Twilight now stood enraged over the actions of her friend. She was flabbergasted to see Pinkie Pie commit such a lewd act.
"You enjoyed that didn't you Twilight." Pinkie Pie spoke ever so slyly.
"What? No! Not in the least."
She was gradually becoming more baffled then angry; and her self control was starting to sink in.
"Not even a teensy bit?" Pinkie Pie squinted playfully.
"No. Not even a teensy bit." Twilight rolled her eyes.
"Well considering how much you're drooling down there," She pointed a lone hoof at the floor. "It sure seems like you do. The ground is almost as wet as you."
Twilight sighed. "I'll get some towels."
"Twilight, when was the last time you fucked with somepony?"
Twilight reeled her head back.
"What!? I don't know; but what is with you today?" Twilight asked.
"What's with me? What's with you! Your happy hole is probably a sad one right now." Pinkie Pie folded her arms together.
"Happy hole? Are you saying I'm sad because I haven't had sex?"
"Yes! Come, let Kinkie Pie fix that."
She grabbed the cucumber, (which was slightly bruised) and lunged at Twilight.
"Oh no, not this time." Twilight smirked.
With a simple telekinesis spell, Twilight managed to stop Pinkie and her cucumber in midair. Pinkie Pie attempted to struggle against the unicorn's magic, but even the cucumber knew it was futile.
"You want to get kinky? I'll show you kinky!"
Twilight grit her teeth, and rubbed her hooves together menacingly. "Kinkie" Pie's legs spread unwillingly, and exposed her happy hole. The borderline insane mare was in complete control over the situation. Just from her pure will, the still protected cucumber slid inside Pinkie Pie.
"Ohh! That felt pretty good Twilight! Do it faster! Oh and harder too!" Pinkie Pie smiled.
Twilight's eye twitched ever so slightly. How that mare could be so happy all the time was something nopony could solve.
"Alright then." Using her magic, the cucumber completely disappeared inside Pinkie Pie as she let out an almost pig-like squeal.
"Wow! Not even I thought it could go that deep inside me! Nice job Twilight." Pinkie Pie winked toward her friend.
Twilight dropped Pinkie Pie on the ground and sighed.
"I give up. I really, really give up. I try to talk to you and you turn into this!" Twilight said as she pointed to mess of bodily fluids that were started to line the floor; but put quite a shine on the wooden floors of the Cake household.
"Well yeah. You have to have fun sometimes. Even if it gets messy."
Twilight collapsed on the floor, and stared blankly at the ground. After a few moments of silence and smiling, Twilight turned to Pinkie Pie.
"Do you have anything to drink." She grumbled.
"Sure! What do you want?" She said cheerfully.
"I read a book once, about the effects of alcohol on ponies. Apparently vodka is the strongest drink. I'll take a bottle."
"Uhm, okie dokey lokey then. You sure you want to drink?"
Now she asks me first.
"I'm not having it now, I'll drink it later. Do you need help cleaning up?"

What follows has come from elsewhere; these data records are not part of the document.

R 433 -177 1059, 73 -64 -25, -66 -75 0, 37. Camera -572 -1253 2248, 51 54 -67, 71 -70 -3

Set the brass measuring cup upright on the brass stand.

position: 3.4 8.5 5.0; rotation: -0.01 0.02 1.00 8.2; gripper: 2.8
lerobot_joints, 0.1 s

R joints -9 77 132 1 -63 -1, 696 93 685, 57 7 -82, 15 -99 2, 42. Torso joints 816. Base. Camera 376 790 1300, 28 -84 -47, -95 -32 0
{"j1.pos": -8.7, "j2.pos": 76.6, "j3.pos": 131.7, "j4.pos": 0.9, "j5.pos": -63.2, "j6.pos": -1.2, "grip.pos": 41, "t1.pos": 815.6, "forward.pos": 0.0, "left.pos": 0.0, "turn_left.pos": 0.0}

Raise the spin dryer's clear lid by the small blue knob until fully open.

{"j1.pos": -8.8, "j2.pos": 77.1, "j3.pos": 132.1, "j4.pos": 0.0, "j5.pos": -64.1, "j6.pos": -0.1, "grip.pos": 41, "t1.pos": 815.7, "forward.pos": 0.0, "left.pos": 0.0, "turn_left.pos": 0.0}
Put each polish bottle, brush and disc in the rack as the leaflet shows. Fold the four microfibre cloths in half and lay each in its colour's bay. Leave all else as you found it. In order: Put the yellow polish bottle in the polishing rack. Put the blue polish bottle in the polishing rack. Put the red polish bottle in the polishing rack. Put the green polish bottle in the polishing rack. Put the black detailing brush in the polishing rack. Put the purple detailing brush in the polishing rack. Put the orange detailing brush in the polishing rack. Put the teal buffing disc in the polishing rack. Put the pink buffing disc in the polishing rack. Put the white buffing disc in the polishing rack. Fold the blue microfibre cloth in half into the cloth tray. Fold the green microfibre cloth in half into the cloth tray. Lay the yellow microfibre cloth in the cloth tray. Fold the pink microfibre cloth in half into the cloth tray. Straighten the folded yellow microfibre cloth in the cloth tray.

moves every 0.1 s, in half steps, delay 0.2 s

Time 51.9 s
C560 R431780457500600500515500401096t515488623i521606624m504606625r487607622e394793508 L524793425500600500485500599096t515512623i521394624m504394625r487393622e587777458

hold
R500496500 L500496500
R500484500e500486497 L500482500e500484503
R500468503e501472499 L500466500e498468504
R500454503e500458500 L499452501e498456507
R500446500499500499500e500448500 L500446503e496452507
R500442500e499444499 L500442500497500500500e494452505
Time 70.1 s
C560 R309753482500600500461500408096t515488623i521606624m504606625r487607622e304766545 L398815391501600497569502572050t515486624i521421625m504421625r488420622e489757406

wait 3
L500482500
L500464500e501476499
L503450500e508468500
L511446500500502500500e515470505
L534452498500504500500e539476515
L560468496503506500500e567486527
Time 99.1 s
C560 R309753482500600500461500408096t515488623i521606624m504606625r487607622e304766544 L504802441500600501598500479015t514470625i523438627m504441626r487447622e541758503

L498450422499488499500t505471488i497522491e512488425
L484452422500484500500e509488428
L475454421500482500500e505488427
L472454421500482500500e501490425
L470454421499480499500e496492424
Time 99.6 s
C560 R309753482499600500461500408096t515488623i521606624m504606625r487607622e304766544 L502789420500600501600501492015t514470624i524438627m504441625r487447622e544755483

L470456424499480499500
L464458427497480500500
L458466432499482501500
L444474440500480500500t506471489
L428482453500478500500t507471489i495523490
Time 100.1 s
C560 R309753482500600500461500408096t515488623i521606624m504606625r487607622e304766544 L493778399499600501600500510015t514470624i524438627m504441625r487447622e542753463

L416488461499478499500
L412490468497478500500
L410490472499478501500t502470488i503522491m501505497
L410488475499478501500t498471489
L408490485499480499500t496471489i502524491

"Nope. I'll get you your drink. Mr. and Mrs. Cake won't be here until a few hours anyway. I would like your help taking out that cucumber though." She said with a grin.

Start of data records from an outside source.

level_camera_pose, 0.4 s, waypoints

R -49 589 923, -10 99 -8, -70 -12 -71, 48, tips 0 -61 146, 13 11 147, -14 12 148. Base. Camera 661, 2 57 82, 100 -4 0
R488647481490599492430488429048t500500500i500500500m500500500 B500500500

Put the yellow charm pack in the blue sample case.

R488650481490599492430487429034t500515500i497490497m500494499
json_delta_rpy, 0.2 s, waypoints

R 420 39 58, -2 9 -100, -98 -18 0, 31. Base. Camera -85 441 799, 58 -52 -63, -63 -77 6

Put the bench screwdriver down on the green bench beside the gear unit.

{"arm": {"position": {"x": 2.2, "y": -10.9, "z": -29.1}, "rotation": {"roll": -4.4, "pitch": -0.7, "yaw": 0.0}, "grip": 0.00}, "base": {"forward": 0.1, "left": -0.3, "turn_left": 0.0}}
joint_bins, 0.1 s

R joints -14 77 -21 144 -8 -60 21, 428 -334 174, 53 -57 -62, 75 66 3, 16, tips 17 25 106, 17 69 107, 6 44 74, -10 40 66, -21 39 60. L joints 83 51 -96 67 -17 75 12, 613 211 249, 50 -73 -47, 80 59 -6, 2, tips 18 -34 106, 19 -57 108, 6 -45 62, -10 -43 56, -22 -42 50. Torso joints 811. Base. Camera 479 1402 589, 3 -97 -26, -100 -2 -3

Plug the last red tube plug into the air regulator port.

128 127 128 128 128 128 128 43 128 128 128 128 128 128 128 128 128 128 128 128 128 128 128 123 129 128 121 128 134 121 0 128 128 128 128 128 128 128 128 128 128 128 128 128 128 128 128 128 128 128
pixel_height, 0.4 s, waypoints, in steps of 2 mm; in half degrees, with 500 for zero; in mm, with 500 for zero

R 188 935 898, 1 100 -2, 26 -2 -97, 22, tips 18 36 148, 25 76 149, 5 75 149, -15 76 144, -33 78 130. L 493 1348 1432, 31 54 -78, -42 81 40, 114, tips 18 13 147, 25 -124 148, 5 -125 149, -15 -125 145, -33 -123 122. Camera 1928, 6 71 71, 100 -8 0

At that point, Twilight let out a small laugh as she recalled the past 15 minutes that she had spent over reacting. Pinkie did only mean it as joke, in that odd way she did her jokes. Plus, she did relieve quite a bit of stress on her friend. Maybe she would even do it again sometime.

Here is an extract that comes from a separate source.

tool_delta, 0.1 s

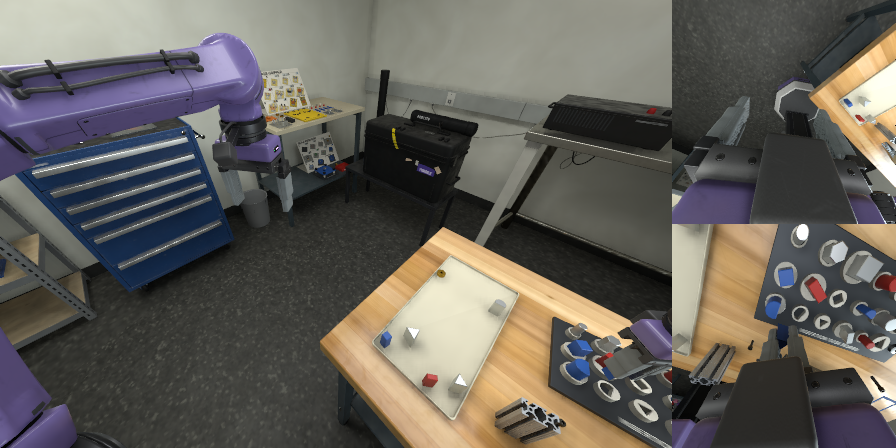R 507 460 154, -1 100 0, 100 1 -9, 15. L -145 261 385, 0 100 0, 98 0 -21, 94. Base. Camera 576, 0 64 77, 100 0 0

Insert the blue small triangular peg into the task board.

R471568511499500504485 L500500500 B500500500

"Hey Twilight. That mission must have been tough, you look pretty tiresome." Spike said.
"You have no idea." Twilight said.
Her mane was still messy, and if Rarity saw it the poor fashionista would faint on the spot.
As Twilight walked inside and shut the library door she remembered the unopened bottle of vodka in her saddle bag. She was lucky Pinkie Pie happened to have an extra bottle lying around.
"Care to join me for a drink Spike?" Twilight asked.
"Drink of what?"
"Anything." Twilight said.
"Why not. I need a break after defending the library all day long."
Spike walked to the refrigerator, as Twilight gathered two glasses from one of Rarity's china sets.
"Do you want orange juice or apple juice?"
"It's alright, I have my own drink."
Twilight was indeed very lucky that Pinkie Pie had that extra bottle lying around, and even luckier it came in a ten gallon size.